You’ll create these objects, just as you would a query in Access, by choosing Query from the Insert menu (or by clicking a shortcut in the Database window). As you can see in Figure E, Desktop offers a number of new query options. (If you’re familiar with SQL Server, these objects are probably familiar to you.)

Figure E
There are several new query-type objects in Desktop.

The form hasn’t changed much
You won’t see much difference between an Access and a Desktop form, but Desktop forms have more properties. I’ve listed most of the new properties in Table C. In addition, note the last button on the navigation bar.
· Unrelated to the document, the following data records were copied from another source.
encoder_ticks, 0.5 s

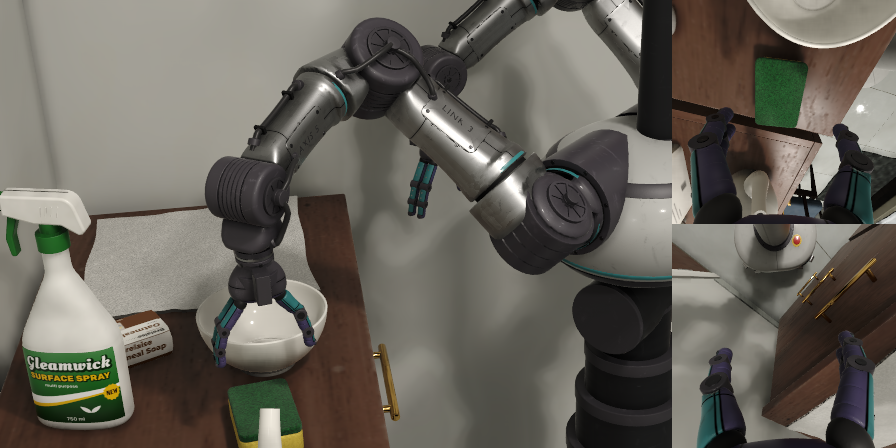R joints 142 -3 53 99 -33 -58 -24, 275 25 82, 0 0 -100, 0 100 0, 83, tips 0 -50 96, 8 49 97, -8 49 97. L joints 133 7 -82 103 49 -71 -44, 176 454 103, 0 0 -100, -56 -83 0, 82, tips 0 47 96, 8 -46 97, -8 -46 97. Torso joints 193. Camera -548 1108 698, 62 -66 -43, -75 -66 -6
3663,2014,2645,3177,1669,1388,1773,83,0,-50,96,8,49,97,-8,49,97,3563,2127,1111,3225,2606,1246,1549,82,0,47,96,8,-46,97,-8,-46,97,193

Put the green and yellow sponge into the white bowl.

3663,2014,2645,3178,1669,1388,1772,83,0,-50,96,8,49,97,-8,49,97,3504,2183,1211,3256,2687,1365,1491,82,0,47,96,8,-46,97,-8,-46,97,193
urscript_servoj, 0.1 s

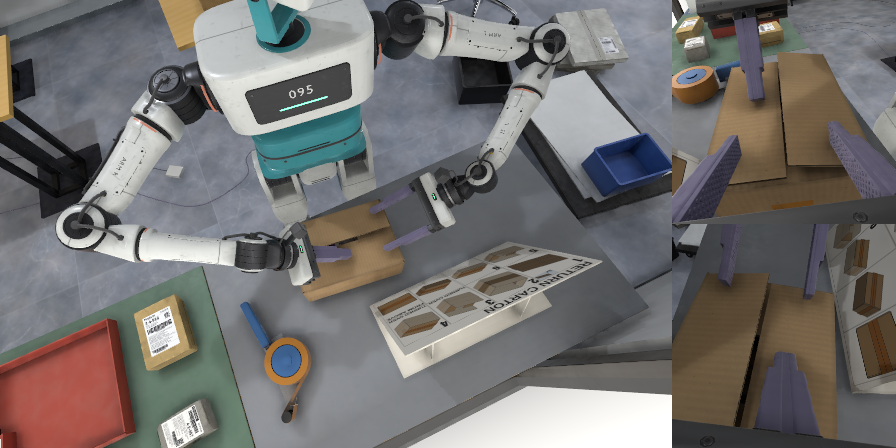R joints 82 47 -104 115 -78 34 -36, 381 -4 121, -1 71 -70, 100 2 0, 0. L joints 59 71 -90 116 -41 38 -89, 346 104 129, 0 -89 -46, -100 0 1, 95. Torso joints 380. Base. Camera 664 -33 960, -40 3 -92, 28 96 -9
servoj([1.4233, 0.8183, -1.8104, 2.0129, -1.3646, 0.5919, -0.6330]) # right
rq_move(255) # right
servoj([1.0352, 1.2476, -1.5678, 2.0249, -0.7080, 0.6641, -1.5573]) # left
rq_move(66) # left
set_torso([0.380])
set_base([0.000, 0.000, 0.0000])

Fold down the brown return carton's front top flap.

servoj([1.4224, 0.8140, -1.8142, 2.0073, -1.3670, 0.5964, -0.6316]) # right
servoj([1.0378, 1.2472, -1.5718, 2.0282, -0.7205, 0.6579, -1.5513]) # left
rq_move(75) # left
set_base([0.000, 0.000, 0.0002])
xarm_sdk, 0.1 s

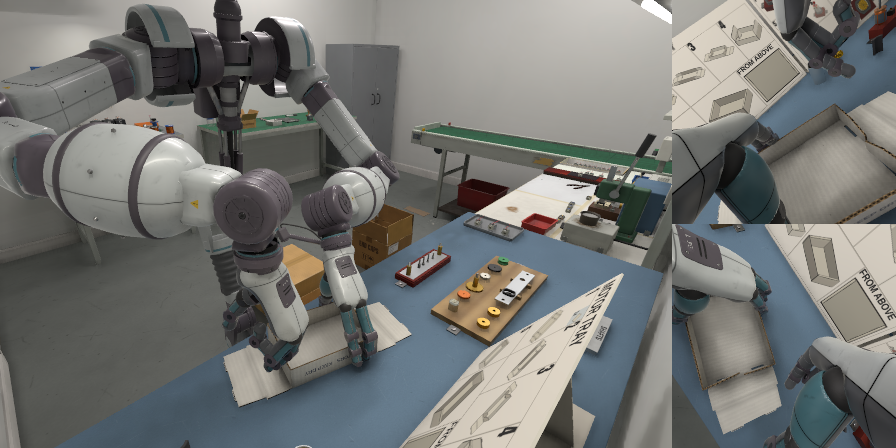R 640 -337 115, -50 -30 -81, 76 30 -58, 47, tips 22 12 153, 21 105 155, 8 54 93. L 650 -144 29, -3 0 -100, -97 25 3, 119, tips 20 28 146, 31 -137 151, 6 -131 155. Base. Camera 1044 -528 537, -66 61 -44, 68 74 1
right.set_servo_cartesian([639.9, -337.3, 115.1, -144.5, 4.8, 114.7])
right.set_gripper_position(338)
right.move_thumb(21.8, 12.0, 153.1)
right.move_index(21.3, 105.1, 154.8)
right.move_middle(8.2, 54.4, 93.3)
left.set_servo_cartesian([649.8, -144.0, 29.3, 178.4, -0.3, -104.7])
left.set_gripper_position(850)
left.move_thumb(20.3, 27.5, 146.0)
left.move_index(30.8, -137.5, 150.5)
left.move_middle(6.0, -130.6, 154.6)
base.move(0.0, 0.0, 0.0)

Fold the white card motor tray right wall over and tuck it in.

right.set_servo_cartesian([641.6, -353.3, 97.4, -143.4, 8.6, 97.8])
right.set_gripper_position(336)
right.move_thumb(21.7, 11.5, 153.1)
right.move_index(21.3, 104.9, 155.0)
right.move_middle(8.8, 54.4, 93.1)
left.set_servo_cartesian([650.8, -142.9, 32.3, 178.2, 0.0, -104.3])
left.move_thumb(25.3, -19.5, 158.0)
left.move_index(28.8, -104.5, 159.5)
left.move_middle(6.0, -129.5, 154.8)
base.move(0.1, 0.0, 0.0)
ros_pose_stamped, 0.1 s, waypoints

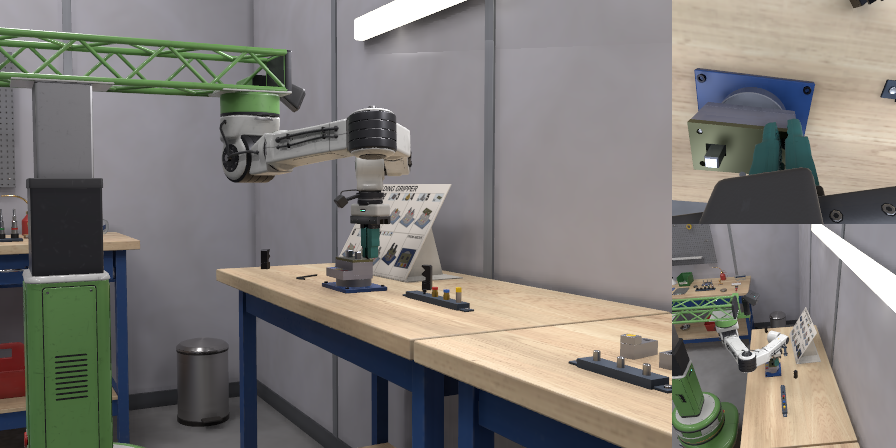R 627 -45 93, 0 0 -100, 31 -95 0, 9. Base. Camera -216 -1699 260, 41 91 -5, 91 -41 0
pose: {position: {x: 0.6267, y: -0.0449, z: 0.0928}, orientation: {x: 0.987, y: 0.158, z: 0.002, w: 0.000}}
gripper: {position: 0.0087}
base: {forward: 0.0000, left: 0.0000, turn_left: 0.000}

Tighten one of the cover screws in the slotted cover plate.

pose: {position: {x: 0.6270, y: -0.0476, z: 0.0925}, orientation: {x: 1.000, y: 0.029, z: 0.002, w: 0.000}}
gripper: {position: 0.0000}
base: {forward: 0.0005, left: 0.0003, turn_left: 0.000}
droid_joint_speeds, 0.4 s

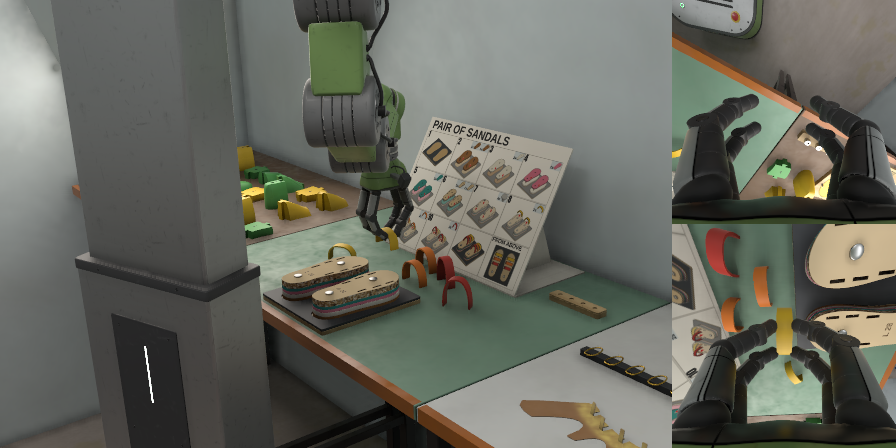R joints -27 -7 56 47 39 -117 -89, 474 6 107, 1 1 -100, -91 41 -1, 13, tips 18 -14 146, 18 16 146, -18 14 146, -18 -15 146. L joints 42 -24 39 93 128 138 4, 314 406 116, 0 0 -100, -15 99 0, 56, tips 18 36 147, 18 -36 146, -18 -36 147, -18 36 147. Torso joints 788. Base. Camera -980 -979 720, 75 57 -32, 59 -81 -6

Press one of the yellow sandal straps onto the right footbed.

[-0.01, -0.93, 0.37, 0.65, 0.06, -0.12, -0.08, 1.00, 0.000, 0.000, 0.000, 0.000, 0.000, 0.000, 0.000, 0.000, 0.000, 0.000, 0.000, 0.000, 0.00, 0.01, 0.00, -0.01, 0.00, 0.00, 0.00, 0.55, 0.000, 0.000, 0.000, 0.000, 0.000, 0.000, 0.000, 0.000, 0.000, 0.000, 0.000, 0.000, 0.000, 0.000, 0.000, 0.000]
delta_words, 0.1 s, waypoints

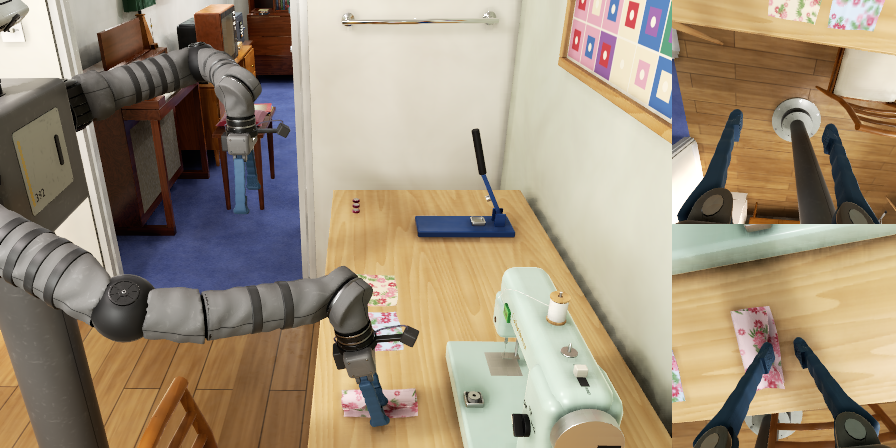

When the form is loading and records are being downloaded from the server this button is red.
Table C: Properties new to forms


Max records
The maximum number of records returned to the ADP, which defaults to 10,000
Server filter
An SQL WHERE clause used to filter the underlying data source
Server filter by form
Displays a blank filter form that is similar to the Acess Filter By Form feature
Unique table
Indicates which table is updateable when the form is bound to multiple data sources
Resynch command 
Repopulates the form with updates
Input parameters
Passes parameters to a stored procedure

Access and SQL Server Desktop are very similar systems, but Desktop is more powerful and stable as it’s based on SQL Server technology, not Jet. Fortunately, if you know how to use Access, learning Desktop will be easy because the interface and features are so similar.